So, Nastagio comes into a load of money via some deceased relatives, and decides to spend it on lavish banquets and parties to woo Bianca Traversari, the woman he’s madly in love with.
Bad call on Nastagio’s part. Not only does Bianca rebuff his affections, but she mocks him in front of all his relatives and friends.
At his friends’ suggestion, he decides to get out of town (Ravenna) to clear his head and get over her. No such luck… he only manages to disconsolately mope around the woods and think about her even more.
During such moping one day, a (according to Botticelli, quite naked) young lady tears into a clearing in the woods, pursued by hounds and a knight hot on her heels. Nastagio tries to chase off the dogs…
(here Nastagio is featured twice. Once moping, and then he’s also to the right with stick in hand trying to shoo the dogs away)
(By the way, the first three of these four wooden panels are at the Prado in Madrid. )
….but the hounds manage to catch up with the lass, allowing the knight to dismount and eviscerate her, feeding her entrails to his dogs. Absolutely abominable.
(knight and lady are depicted twice here, foreground and background. Think gruesome comic book/graphic novel.)
Needless to say Nastagio is completely horrified, and at that point only manages a feeble, “Hey knight, what’s up with that?!”
Turns out, it’s a curse (no kidding, she might have said). The knight tells the story: he loved the woman, she spurned his love, he died, then she died, and then they were condemned to play out the above-mentioned slasher-horror movie scene over and over again for as many years as the number of months that his love was unrequited. Bummer.
Anyhow, as the young lady’s body recomposes, she returns to living-deadness and runs off once again, chased by the knight and his hounds, and Nastagio has an “Aha!” moment.
One week later….
Nastagio is throwing yet another fancy lunch for Bianca Traversari, her family and his, and all his pals… in the very same clearing in the woods. You know where this going… Sure enough, half-way through lunch, in rushes the cursed once-dead-now-alive-soon-to-be-dead-again lady, the hounds, the knight… and the whole scene plays out in front of all the guests.

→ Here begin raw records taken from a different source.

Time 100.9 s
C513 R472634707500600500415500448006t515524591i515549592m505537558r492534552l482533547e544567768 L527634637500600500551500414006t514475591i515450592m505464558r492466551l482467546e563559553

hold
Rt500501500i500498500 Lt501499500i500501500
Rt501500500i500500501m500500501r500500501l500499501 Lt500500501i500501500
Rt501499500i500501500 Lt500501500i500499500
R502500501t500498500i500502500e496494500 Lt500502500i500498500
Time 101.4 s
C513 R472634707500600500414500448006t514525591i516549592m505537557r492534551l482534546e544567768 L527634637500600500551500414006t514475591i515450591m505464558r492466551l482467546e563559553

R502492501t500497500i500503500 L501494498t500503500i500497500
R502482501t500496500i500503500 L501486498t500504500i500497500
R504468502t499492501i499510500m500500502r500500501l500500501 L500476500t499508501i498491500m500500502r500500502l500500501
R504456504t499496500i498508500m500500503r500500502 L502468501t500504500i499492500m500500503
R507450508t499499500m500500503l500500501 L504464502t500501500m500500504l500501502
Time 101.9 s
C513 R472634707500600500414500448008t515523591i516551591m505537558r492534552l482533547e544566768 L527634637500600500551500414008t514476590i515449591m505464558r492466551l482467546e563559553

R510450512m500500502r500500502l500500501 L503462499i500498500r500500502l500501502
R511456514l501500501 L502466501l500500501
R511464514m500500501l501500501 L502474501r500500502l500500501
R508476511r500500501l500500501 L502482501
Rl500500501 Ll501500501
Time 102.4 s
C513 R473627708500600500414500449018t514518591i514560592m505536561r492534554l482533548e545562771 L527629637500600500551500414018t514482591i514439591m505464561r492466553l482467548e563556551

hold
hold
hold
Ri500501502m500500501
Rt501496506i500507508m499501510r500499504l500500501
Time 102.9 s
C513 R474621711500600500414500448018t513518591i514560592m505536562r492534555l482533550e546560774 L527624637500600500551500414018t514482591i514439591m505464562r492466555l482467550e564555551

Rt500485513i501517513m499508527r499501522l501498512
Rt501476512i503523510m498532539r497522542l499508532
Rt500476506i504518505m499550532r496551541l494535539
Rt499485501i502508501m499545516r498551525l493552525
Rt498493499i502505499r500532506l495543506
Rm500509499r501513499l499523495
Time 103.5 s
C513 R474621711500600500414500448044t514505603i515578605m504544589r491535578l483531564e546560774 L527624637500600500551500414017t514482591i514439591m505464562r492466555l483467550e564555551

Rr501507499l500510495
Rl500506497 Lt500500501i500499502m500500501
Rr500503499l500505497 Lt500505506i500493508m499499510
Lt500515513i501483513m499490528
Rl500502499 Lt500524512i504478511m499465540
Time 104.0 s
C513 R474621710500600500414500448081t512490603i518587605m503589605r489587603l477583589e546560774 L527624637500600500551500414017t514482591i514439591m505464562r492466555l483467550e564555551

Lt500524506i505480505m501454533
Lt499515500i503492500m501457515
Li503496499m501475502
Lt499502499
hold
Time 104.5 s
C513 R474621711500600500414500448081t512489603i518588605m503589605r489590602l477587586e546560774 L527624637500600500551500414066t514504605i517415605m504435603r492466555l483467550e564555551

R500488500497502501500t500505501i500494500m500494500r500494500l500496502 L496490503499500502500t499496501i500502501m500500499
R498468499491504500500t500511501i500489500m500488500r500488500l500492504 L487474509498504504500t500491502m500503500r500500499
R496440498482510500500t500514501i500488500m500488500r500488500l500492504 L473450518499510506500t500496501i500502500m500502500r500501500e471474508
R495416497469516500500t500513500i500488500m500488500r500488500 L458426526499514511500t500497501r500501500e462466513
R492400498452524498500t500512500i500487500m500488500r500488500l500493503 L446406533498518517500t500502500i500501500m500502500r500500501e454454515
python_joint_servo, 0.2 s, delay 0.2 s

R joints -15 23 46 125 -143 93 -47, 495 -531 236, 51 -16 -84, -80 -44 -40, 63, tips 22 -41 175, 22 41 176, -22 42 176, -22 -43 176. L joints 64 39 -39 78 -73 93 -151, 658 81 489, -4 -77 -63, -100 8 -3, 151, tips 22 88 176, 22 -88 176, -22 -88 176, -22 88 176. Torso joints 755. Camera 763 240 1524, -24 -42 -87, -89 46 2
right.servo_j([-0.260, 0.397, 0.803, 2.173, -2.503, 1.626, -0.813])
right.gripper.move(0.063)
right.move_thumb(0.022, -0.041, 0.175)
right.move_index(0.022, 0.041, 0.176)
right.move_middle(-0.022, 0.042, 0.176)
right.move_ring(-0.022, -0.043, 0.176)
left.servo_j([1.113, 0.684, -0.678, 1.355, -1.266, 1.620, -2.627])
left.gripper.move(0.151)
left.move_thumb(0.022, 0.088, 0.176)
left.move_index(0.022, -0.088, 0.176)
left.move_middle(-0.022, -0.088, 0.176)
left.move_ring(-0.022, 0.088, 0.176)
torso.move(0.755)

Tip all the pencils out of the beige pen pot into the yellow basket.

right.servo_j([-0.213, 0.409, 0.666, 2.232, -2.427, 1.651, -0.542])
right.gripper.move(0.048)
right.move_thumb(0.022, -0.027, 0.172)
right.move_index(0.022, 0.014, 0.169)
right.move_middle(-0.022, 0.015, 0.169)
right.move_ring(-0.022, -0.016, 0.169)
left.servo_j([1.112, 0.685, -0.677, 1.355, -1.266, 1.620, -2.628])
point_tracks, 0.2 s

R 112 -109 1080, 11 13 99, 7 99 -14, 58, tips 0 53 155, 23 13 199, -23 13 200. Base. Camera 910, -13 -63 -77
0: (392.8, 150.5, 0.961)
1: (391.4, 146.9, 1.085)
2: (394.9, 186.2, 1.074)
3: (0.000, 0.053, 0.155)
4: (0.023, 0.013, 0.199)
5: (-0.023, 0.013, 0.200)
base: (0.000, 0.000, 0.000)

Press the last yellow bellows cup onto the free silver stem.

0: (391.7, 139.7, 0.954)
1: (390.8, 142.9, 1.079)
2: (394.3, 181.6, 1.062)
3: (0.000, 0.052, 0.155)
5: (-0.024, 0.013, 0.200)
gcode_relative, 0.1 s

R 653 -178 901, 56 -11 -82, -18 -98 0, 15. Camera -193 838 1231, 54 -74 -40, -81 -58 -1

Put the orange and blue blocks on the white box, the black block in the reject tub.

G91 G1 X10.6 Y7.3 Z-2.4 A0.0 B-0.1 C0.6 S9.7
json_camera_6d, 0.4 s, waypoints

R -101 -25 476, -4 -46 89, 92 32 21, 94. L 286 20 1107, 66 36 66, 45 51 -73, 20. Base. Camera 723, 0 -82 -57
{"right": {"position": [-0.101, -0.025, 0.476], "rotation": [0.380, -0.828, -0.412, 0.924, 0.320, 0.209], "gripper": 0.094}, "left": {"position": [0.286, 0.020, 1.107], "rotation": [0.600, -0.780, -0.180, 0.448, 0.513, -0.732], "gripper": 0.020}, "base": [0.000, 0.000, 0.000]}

Needless to say again, they are all horrified too. They bounce to their feet, knock over all the food, and after sir knight slaughters his zombified non-girlfriend for the umpteenth time, he regales all present with his sob story, while waiting for her body to recompose for the next round…
End of the story? Bianca sees the evil of her ways, repents (she figures better to be with Nastagio than having to go through that for half of eternity), and agrees to marry Nastagio after all. The final wood panel is of their wedding day feast… a la happily ever after, or so this story goes as written by Boccaccio in his Decamerone.
(This panel is in Palazzo Pucci, Florence.)
Moral of the story? You mean besides nightmarish injustice, serial symbolic rape as punishment, coercive marriage, murder, etc.? I wouldn’t know. But these four panels by Botticelli were a wedding gift to Giannozzo Pucci and Lucrezia Bini from Lorenzo “il Magnifico” de’ Medici.
Soooo… was it a “Haha, funny” kind of wedding gift? Or was it more of a “Deep & Meaningful Life Lesson, this’ll do ya good” gift? Not sure about you, but I would have loved to have been present to see Giannozzo and Lucrezia’s reactions to it.